Increasing demand for Python programmers
In the past 5 years Python has enjoyed one the largest growth rate in terms of number of queries in the major search engines. While already in 2016 a software engineer with good Python knowledge could earn up to $100,000, analysts predict that an annual salary of a Senior Python Developer will fluctuate around the amount of $105,000 and higher.
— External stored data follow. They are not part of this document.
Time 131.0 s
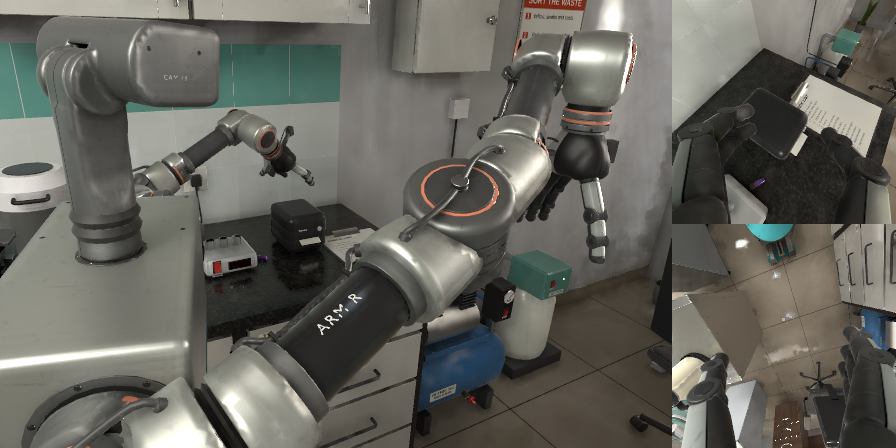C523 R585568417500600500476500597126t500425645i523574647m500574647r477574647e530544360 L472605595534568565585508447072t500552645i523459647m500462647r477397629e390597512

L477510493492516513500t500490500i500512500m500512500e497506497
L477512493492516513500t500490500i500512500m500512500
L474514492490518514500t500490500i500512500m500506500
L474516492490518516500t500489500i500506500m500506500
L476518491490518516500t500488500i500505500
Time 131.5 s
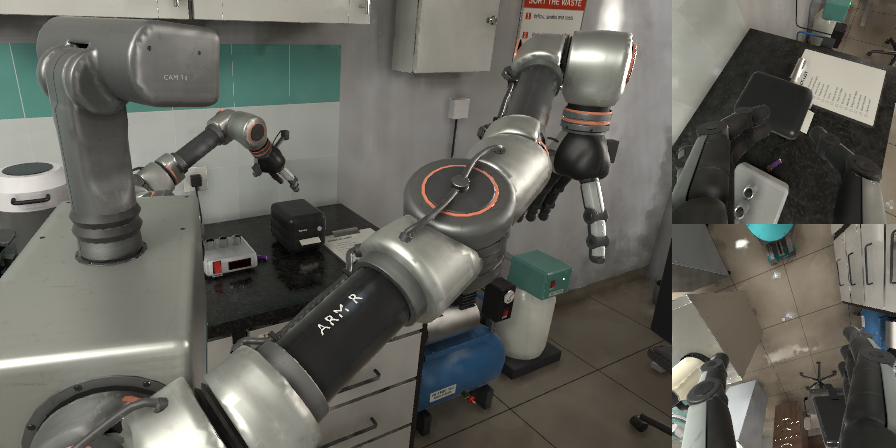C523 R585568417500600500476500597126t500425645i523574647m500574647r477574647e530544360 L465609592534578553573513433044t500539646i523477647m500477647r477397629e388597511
This is due in large part to the increasing adoption of the language by big organizations both for internal development and for interfacing to external libraries/services like Google App Engine which first of the three available programming languages to program with is Python.
Notable softwares/platforms/products written in Python
- Instagram is written in Python
- Reddit is written entirely in Python
- Quora is another famous site written in Python
- Dropbox uses a Python framework to program communications between computers
- at Google, python is one of the 3 "official languages" alongside with C++ and Java, which means software developed in Python is allowed to deploy to production services.
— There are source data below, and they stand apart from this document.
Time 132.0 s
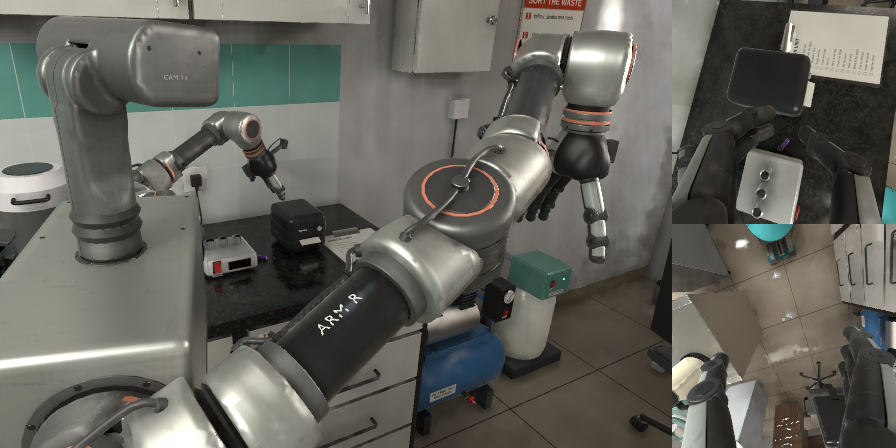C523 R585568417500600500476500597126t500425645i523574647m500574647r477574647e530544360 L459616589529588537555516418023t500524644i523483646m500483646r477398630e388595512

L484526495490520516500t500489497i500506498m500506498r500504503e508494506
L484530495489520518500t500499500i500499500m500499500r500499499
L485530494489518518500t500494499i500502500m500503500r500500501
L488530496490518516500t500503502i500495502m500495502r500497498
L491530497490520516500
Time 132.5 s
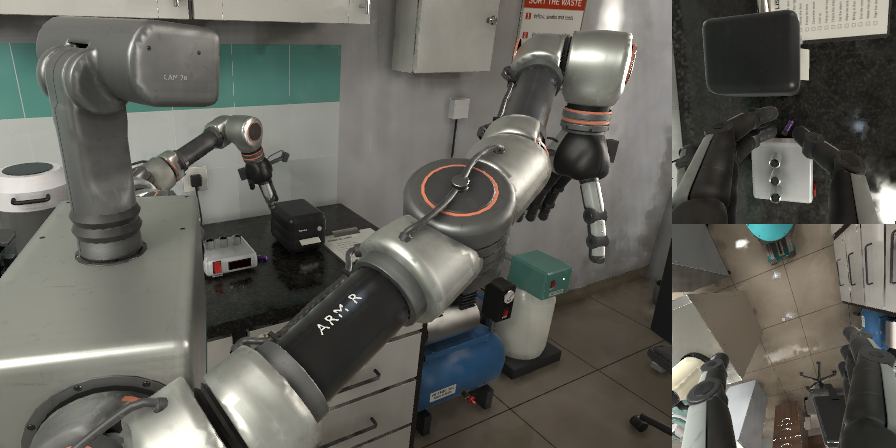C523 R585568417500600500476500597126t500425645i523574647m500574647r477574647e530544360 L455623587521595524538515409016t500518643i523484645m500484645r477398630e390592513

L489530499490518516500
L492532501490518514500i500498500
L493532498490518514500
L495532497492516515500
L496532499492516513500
- Raspberry Pi, the most popular small single-board computer of the world, has Python as its first and most suggsted programming language. The Pi in the name of the SBC even comes from Python itself
- Wikipedia, Yahoo!, CERN, NASA and many other big organizations adopt Python for many parts of their IT infrastructure
Best books for learning Python
For beginners
Python Crash Course: A Hands-On, Project-Based Introduction to Programming | |
Python Crash Course is a fast-paced, thorough introduction to Python that will have you writing programs, solving problems, and making things that work in no time. In the first half of the book, you’ll learn about basic programming concepts, such as lists, dictionaries, classes, and loops, and practice writing clean and readable code with exercises for each topic. You’ll also... (continue on Amazon) |
For experienced programmers
Fluent Python: Clear, Concise, and Effective Programming | |
Python’s simplicity lets you become productive quickly, but this often means you aren’t using everything it has to offer. With this hands-on guide, you’ll learn how to write effective, idiomatic Python code by leveraging its best—and possibly most neglected—features. Author Luciano Ramalho takes you through Python’s core language features and libraries, and shows... (continue on Amazon) |
Conclusion
After almost 30 years from its first release, Python is still seeing, and notably during the last 5 years, an important increasing in popularity at the point that the TIOBE index ranks it as one of the four most popular programming languages of the world. Python's wide success is surely due to its simplicity, its peculiar syntax that allows to write very readable code and its comprehensive and cross-platform standard library. Still, as we see it, two are the really killer features that made Python get where it is today and that will boost it even more in the future: 1) the ease with which Python can interface with C/C++; 2) the ease with which Python can be transpiled to other languages and/or virtual machine bytecodes. While these two features are certainly not exploited very often, they are by far and large the most strategically important ones when evaluating the language adoption. In fact being cross-platform today means more that just being able to run applications on many different hardware/operating systems, transpiling between different languages to leverage the power of all the software assets at disposal of an organization is becoming increasingly in use these days and languages like Python that play well in these regards are certainly more suited to have a bright future.